А можно по-другому. "Пожалуйста, не сердись на меня, Катюша. Я сегодня целый день один, а я от этого отвык. Поэтому я и пишу. Отчего у тебя по телефону такой сердитый голос? Отчего ты обо мне не вспоминала ни разу за весь день? Отчего я дурак? ...Думал я все время о тебе. Обдумал тебя до последней пуговицы. Меня теперь ничем не удивить. Я мог бы написать пятьсот вариаций на тему - Екатерина Ивановна. Я тебя люблю".
"Итак, мы были бедны... Каждый месяц в течение нескольких дней лежала Катюша под морфием. Дважды ожидала она ребенка, и оба раза кончилось дело страшно... Больница, болезни, нищета, вечная неуверенность в завтрашнем дне, а вспоминается мне то время как необыкновенно счастливое, будто освещенное изнутри. Радость переплавляла все. Еще недавно удивлялась Катя, как я был весел. Почему? Потому что жизнь повернулась. Потому что близость с Катюшей доходила до необъяснимой силы. Однажды она угадала мысль мою, едва оформившуюся, сложную и назвала ее. Мы оба молчали, и вдруг она сказала, о чем я думаю... То, что пытаюсь рассказать - не поддается, едва я слишком близко подхожу к нам... Есть предел, за которым прямой рассказ невозможен".
И у нас есть предел, за которым мы должны перестать их слушать. Слишком близко подходим к ним. А что чувствуем? У них - счастье после полного переворота в жизни.
Нам это дано? Кому-то да, кому-то нет. Но жизнь, наша жизнь несется дальше, и в ней каждому даны пять - семь точек переворотов, когда можно изменить все. Меняются люди, бывают другая любовь и другая ненависть, есть перемены мест, где мы живем, можно изменить наши искусства и умения, но хуже всего - столкнуться с тем, что нужно менять все, чем ты жил, в собственных идеях. Перевернуть голову и душу, зачеркнуть собственную жизнь. Мы все - воплощения идей, мы несем их с гордостью, мы уверены, что жизнь устроена именно так, как мы думаем, какой она должна быть. Мы верны своим идеям, мы поклоняемся им, они - мы сами до мозга костей, и когда мы вдруг становимся уверены, что все, чем мы жили, ложь, вот это испытание, вот это настоящий огонь.

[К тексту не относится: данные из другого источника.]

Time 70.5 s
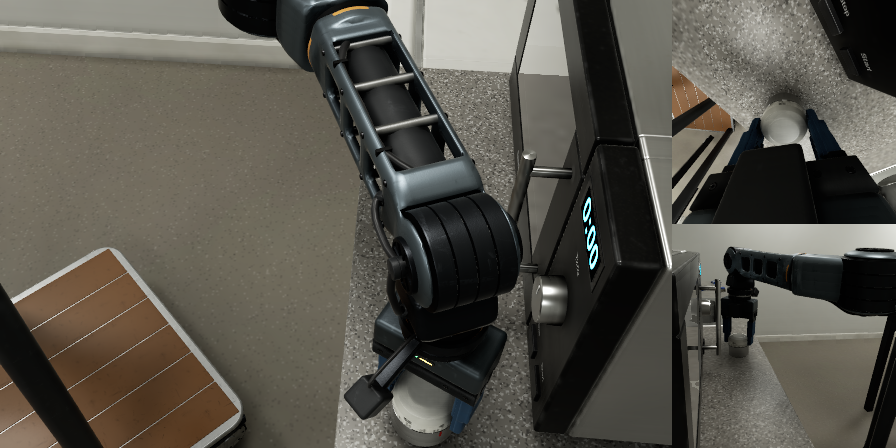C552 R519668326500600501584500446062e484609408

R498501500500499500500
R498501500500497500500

Ольга Берггольц, 5 марта 1954 г. "...Каторга оставалась каторгой, и вся страна и физически, и духовно (о, особенно духовно!) была такой, и не только мирясь, но и славя ее, я лгала, и знала, что лгу, и мне никуда было не уйти от сознания своей лживости...". 14 мая 1954 г. "Муча и истязая меня, - бог уберег меня от главного несчастья: я не клеймила, не разоблачала, не исключала, не сажала, не преследовала, не клеветала и т.д. Не отрекалась". А что затем? "Опечатанная, запечатанная душа, - о, как трудно, как сквозь терновник, - продираться сквозь это к самой себе, к жизни, к творчеству" (01.06.57).
В этом месте остановимся. Отдохнем, отдышимся. Впереди много поворотных точек. Только пусть они будут к лучшему. Пусть не бьют по нашим душам, по нашей любви, по нашим близким. Пусть они будут для новых идей, новой энергии, нового делания. Пусть не будет в них отчаяния. Пусть ничто не заставит нас отречься от самих себя, пусть не выворачиваются души. Мы были, мы есть, мы будем - пусть будет жизнь, наша бесценная жизнь, как бы ни металась она по времени.